Así como otros felinos, el gato montés es un cazador crepuscular. Sus principales presas son roedores. También conejos, insectos, aves y huevos, pueden caer en sus garras. Aunque es menos frecuente, se ha documentado que algunas subespecies llegan a desarrollar tendencias carroñeras. A pesar de sus hábitos carnívoros, estos gatos ocasionalmente ingieren plantas.

El gato montés puede tener actividad a cualquier hora del día, no obstante, es principalmente un animal nocturno. Continuando con la tendencia de otros felinos salvajes, este es un organismo solitario. La excepción a lo anterior se presenta en los periodos de celo. En ellos, la hembra es asediada por varios machos y, como resultado de esto, logra darse la paternidad múltiple, conforme a lo señalado por la Universidad de Michigan.

Los tiempos de gestación acumulan de 56 a 68 días. Una vez que la hembra da a luz, las crías van de 1 a 8 ejemplares. Éstas alcanzan la madurez sexual a 10 y 11 meses, mientras que los machos lo hacen entre los 9 y los 22.
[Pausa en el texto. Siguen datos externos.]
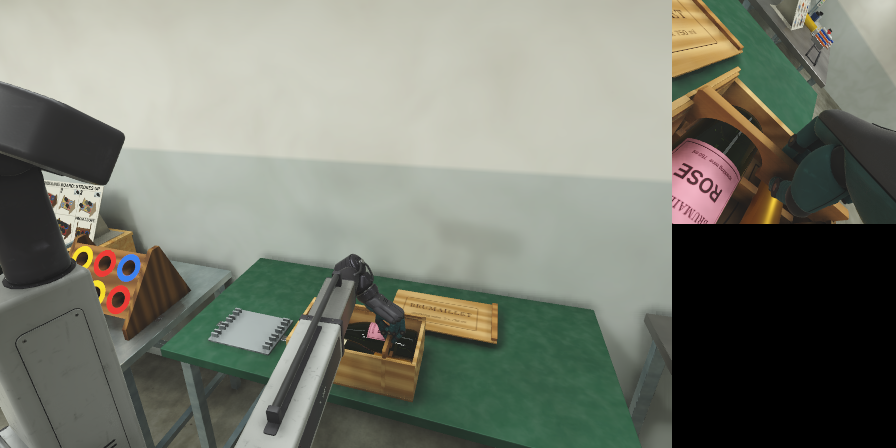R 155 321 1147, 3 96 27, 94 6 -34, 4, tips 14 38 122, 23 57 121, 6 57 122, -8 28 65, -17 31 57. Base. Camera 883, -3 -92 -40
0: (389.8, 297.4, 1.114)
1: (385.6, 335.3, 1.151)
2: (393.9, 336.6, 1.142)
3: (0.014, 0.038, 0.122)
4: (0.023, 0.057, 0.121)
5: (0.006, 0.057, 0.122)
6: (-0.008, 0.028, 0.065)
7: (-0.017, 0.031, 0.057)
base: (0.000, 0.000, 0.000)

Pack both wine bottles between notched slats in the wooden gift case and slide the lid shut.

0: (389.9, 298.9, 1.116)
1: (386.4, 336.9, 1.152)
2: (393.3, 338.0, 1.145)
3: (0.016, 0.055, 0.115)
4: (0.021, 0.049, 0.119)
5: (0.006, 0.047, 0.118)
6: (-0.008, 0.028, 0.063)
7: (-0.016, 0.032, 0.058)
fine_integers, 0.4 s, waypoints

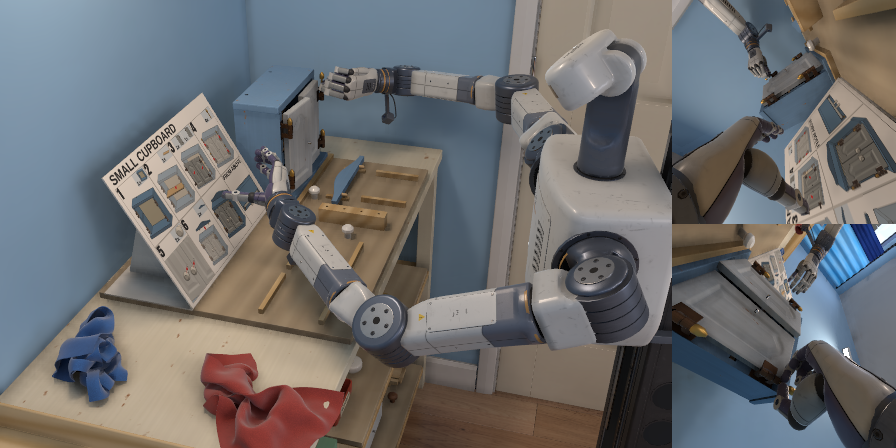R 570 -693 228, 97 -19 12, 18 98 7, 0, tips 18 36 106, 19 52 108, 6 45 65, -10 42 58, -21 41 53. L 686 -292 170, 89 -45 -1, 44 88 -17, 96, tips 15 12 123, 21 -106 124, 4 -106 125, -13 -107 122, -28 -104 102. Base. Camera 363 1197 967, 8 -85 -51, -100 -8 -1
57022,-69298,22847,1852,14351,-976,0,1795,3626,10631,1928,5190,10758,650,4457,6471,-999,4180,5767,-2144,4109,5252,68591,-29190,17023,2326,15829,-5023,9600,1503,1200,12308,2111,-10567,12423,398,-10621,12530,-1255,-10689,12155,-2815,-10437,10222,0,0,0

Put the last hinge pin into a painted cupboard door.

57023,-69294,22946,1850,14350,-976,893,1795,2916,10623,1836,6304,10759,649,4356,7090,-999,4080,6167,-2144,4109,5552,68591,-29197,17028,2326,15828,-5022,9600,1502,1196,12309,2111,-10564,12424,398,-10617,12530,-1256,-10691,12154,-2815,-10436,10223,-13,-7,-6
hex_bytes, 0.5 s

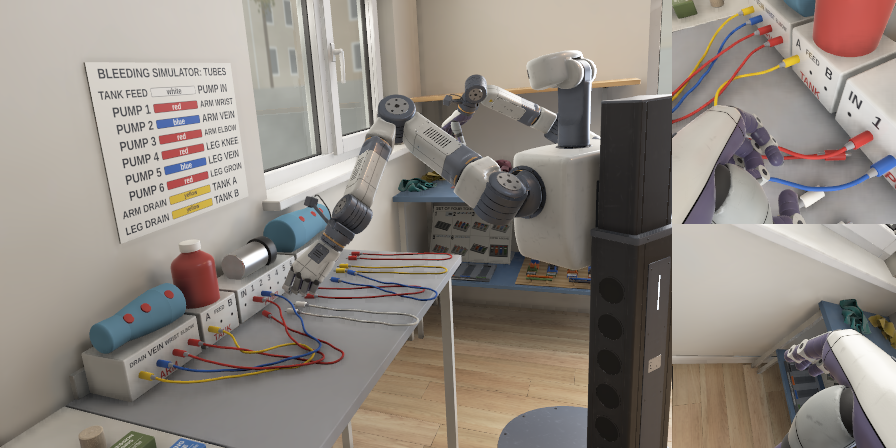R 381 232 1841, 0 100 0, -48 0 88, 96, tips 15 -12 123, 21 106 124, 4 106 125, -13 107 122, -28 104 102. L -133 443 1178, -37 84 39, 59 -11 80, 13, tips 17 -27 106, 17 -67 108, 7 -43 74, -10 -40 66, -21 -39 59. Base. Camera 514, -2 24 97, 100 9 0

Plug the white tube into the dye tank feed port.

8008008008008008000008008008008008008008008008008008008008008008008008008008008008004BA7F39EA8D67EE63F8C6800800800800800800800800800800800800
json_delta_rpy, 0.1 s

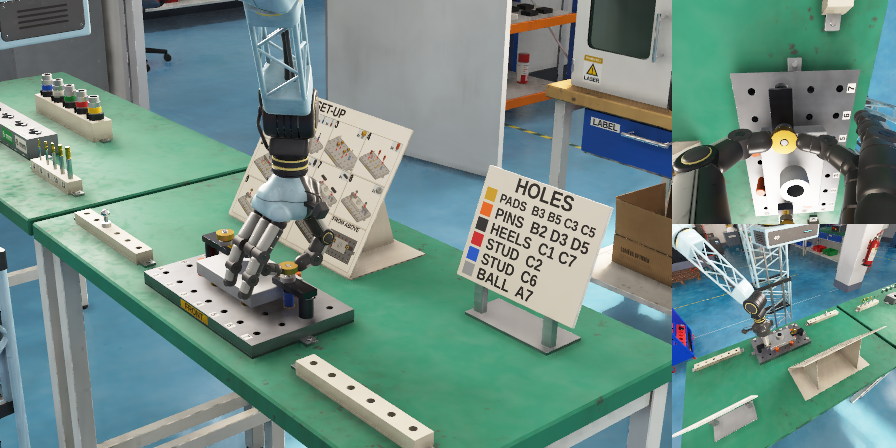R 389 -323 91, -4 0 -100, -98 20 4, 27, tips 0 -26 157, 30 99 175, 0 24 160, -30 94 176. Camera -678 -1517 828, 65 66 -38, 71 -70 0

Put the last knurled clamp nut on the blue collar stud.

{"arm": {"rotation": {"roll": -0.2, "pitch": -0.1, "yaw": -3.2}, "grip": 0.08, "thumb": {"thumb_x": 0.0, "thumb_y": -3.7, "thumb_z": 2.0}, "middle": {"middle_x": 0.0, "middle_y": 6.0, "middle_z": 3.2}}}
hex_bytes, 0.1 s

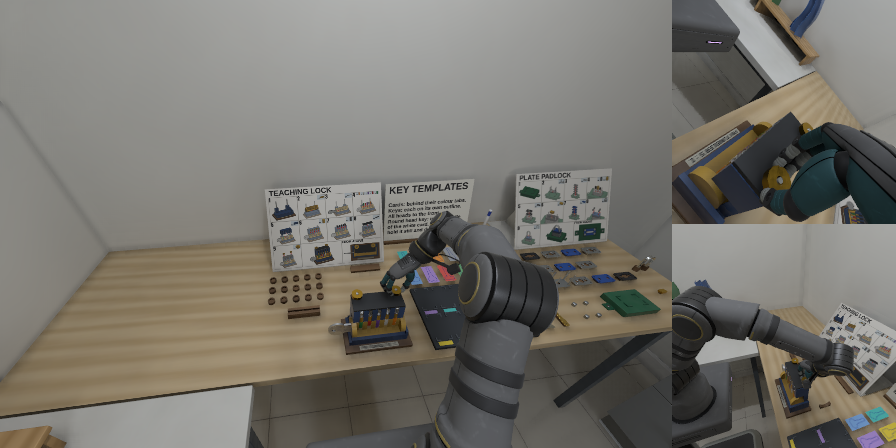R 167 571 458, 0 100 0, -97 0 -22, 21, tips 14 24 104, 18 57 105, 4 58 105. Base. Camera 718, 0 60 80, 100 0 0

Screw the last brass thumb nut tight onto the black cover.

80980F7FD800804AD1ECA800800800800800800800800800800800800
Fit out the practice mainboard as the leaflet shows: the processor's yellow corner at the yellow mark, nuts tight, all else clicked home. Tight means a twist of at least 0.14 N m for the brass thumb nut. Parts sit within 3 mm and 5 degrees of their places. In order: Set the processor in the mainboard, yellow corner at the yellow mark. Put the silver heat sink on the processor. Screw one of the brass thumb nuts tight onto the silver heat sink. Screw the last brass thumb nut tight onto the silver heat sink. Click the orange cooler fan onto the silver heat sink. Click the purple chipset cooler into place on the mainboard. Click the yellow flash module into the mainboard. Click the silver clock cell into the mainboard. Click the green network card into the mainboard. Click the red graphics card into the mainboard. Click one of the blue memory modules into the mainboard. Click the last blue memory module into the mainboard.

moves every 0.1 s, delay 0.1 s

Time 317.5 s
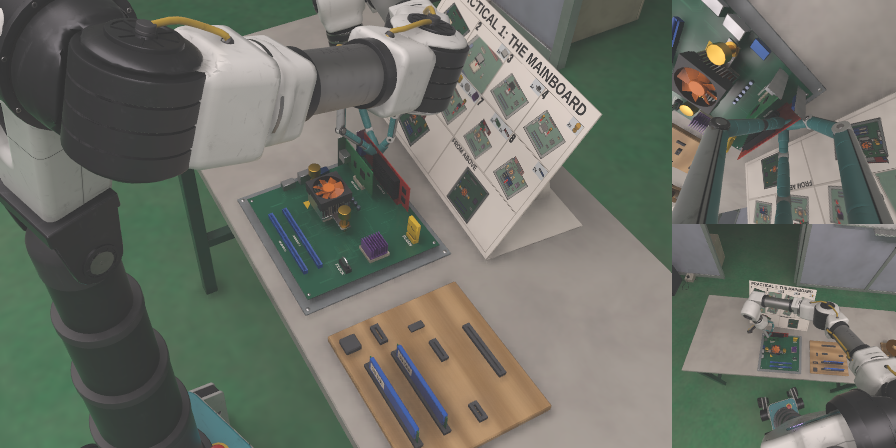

Una especie en peligro de extinción

El ser humano es responsable del 83% de las muertes de los ejemplares de gato montés registradas cada año, según las conclusiones de un estudio internacional, que ha evaluado los factores que influyen en su supervivencia y que ha aportado datos clave para reducir los atropellos en carreteras, principal causa de mortalidad de los gatos monteses, como la caza furtiva y la fragmentación de su hábitat natural.

Las poblaciones europeas de este félido, protegido por el Convenio de Berna y por la Directiva Hábitats de Unión Europea, están amenazadas por la fragmentación de los hábitats, la baja disponibilidad de presas, la hibridación con el gato doméstico y, sobre todo, la mortalidad directa causada por el ser humano.